Probe for Web Servers
Probe for web servers on a list of hostnames, IP addresses, or IP ranges
Outputs
web-serversweb-server-detailssubdomainssubdomain-detailspotential-hostnamespotential-hostname-detailssubdomain-wildcardssubdomain-wildcard-detailspotential-hostname-wildcardspotential-hostname-wildcard-details
Probe for Web Servers
Description
Probe for web servers on several common HTTP ports and collect relevant details about each discovered server. This module checks a list of common HTTP ports and gathers information including HTML titles, redirects, content lengths, favicons, TLS data, and more. You can supply hostnames, IP addresses, or IP ranges.
Features
- Enriches discovered hosts with useful data to guide prioritization and help identify patterns.
- Capable of processing tens of thousands of hosts simultaneously.
- Supports hostnames, IP addresses, and IP ranges.
- Probes the most statistically likely ports to have HTTP servers, balancing speed and thoroughness.
- Discovers additional hostnames associated with the target organization.
Inputs
Required
- hosts: a list of hostnames, IP addresses, or IP ranges
Outputs
- web-servers: List of web server URLs.
- web-server-details: JSONLines records of web server details.

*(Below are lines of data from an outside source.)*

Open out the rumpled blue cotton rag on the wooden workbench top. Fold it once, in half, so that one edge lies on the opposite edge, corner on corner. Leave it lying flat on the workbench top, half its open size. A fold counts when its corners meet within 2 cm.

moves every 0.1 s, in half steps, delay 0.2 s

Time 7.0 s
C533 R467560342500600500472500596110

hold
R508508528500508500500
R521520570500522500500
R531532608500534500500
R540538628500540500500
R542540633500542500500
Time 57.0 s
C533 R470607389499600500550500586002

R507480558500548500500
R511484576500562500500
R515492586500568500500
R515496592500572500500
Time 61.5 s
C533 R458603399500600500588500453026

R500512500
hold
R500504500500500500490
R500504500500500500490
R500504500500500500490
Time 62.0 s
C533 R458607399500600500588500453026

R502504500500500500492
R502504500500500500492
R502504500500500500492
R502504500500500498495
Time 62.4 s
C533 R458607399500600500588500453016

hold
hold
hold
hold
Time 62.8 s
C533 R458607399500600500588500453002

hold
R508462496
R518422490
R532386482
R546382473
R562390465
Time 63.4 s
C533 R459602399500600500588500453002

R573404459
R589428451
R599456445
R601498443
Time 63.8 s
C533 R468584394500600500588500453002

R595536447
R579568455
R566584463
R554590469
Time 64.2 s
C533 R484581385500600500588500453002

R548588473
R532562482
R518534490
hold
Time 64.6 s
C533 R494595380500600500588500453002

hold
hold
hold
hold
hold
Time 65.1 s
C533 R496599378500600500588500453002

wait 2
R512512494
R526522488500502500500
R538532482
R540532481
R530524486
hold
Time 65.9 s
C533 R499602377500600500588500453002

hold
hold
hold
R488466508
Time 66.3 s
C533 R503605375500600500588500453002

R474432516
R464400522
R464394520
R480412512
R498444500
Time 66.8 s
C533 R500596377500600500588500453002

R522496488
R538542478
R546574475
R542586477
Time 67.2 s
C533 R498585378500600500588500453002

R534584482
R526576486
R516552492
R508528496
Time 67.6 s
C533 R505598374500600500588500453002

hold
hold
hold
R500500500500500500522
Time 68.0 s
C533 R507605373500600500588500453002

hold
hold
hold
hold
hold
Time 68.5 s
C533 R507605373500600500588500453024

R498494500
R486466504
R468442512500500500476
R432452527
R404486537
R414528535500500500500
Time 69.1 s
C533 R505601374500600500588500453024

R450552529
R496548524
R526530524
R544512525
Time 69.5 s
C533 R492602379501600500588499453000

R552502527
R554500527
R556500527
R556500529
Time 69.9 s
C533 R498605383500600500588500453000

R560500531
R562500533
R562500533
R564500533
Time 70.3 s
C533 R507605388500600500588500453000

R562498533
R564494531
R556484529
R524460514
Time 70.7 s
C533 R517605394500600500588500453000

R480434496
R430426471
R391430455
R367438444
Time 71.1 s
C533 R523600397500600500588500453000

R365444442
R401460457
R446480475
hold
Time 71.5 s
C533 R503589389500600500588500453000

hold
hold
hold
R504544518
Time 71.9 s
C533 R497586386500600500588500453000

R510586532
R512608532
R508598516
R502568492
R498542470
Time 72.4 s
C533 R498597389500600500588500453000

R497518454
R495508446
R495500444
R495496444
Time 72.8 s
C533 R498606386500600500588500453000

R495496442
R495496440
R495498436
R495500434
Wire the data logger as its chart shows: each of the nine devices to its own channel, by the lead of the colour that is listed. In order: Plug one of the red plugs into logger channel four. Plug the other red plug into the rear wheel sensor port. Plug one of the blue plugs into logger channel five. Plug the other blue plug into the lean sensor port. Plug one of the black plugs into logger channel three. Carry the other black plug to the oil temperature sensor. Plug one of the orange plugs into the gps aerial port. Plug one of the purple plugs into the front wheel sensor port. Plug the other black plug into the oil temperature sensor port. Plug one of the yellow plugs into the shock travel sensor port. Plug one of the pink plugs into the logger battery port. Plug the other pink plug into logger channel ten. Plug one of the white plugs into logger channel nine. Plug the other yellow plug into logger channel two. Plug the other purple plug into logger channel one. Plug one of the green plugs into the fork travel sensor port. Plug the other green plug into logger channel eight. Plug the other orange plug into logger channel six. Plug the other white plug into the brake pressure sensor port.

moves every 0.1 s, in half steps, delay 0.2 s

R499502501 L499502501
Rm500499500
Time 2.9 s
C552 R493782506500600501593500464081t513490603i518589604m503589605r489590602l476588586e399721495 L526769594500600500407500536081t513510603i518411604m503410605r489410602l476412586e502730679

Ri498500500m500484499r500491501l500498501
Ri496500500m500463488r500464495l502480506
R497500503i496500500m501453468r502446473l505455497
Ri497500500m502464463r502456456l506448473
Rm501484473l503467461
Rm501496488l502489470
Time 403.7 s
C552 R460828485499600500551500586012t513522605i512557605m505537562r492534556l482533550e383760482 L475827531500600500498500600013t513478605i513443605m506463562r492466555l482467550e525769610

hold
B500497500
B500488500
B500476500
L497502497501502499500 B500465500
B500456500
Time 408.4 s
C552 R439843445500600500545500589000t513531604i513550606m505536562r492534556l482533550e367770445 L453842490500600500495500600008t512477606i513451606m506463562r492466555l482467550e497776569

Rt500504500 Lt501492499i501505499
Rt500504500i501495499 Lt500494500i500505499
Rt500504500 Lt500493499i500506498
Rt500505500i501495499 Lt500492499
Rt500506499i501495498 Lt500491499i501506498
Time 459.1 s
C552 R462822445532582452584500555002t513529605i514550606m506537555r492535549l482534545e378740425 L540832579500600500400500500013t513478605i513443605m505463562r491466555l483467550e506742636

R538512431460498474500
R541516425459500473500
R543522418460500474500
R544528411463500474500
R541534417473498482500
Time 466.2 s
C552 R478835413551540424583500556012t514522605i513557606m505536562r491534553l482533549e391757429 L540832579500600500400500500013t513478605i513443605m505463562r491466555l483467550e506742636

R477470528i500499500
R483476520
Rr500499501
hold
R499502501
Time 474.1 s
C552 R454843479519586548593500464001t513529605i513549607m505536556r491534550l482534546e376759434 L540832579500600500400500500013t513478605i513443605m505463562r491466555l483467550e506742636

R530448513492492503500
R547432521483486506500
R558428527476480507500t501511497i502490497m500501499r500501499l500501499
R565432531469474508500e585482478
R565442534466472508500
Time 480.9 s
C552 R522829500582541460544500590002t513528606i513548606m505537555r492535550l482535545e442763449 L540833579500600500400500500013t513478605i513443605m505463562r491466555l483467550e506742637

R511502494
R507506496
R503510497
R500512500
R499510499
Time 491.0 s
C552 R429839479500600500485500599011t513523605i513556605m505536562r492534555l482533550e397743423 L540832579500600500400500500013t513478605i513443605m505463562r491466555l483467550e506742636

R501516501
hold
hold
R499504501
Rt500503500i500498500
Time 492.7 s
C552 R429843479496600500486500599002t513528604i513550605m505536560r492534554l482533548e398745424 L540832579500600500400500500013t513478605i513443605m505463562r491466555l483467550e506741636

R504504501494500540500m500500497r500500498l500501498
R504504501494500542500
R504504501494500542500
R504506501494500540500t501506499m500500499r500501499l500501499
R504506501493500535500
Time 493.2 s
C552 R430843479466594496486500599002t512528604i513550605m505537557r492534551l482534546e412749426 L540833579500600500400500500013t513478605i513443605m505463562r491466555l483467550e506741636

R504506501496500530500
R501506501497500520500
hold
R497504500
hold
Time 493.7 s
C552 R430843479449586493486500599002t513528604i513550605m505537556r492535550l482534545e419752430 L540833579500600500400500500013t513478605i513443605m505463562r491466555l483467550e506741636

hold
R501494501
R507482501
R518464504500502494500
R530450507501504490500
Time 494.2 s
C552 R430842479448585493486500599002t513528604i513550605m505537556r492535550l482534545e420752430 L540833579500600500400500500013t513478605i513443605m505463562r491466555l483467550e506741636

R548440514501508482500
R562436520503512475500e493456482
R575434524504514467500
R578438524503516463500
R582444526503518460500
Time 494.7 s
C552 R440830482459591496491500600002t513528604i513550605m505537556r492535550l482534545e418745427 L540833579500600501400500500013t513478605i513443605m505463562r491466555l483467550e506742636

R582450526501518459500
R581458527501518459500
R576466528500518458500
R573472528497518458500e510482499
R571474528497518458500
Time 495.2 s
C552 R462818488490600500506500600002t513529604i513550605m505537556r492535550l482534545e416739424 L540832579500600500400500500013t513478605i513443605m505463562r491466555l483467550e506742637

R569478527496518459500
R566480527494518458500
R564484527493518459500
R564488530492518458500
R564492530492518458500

- subdomains: List of discovered subdomains.
- subdomain-details: JSONLines records of subdomain discovery details.
- potential-hostnames: List of related hostnames outside the strict scope.
- potential-hostname-details: JSONLines records of potential hostname discovery details.
- subdomain-wildcards: List of discovered subdomain wildcards.
- subdomain-wildcard-details: JSONLines records of subdomain wildcard discovery details.
- potential-hostname-wildcards: List of related hostnames with wildcards outside the strict scope.
- potential-hostname-wildcard-details: JSONLines records of potential hostname wildcard discovery details.
Note: The *-details
outputs may contain duplicates if a hostname was discovered through multiple sources.
Changelog
- v1.0.0
- Initial release
- v1.1.0
- Improved handling of cases where a live web server redirects to a non-existent or unreachable host.
- Enhanced overall detection accuracy with a more advanced retry mechanism.
- Adjusted port scan logic to scan only ports 80 and 443 for hosts behind cloud WAFs or CDNs.
- Added filters to exclude responses with protocol mismatches.
- v1.1.1
- Preserve existing paths and queries from the input, if present.